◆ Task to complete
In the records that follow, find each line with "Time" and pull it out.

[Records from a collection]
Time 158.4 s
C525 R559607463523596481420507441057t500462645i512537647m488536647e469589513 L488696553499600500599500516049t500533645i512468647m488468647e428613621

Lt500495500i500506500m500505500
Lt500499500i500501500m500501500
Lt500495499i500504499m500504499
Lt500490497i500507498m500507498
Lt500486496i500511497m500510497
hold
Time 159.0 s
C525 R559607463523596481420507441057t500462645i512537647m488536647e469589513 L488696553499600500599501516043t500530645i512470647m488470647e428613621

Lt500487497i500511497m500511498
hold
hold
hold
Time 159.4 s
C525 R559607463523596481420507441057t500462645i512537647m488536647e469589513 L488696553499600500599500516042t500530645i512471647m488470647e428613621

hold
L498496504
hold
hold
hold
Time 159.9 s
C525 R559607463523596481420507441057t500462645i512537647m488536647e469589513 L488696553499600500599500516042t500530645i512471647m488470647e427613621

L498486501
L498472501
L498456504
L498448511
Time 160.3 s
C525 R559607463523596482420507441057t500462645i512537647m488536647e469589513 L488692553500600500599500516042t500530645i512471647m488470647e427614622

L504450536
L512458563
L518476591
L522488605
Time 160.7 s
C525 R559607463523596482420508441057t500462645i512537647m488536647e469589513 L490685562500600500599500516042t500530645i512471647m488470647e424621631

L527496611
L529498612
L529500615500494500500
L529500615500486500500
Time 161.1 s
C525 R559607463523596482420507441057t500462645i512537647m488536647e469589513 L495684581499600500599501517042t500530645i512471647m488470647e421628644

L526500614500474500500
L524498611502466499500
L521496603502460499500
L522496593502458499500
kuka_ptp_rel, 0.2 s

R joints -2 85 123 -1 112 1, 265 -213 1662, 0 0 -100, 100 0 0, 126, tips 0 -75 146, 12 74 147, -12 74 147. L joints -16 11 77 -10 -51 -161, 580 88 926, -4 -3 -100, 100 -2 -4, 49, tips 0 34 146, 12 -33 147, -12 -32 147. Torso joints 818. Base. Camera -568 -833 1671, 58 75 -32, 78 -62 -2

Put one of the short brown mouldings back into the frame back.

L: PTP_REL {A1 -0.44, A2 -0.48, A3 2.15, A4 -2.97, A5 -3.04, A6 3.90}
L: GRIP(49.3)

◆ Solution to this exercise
Time 158.4 s
Time 159.0 s
Time 159.4 s
Time 159.9 s
Time 160.3 s
Time 160.7 s
Time 161.1 s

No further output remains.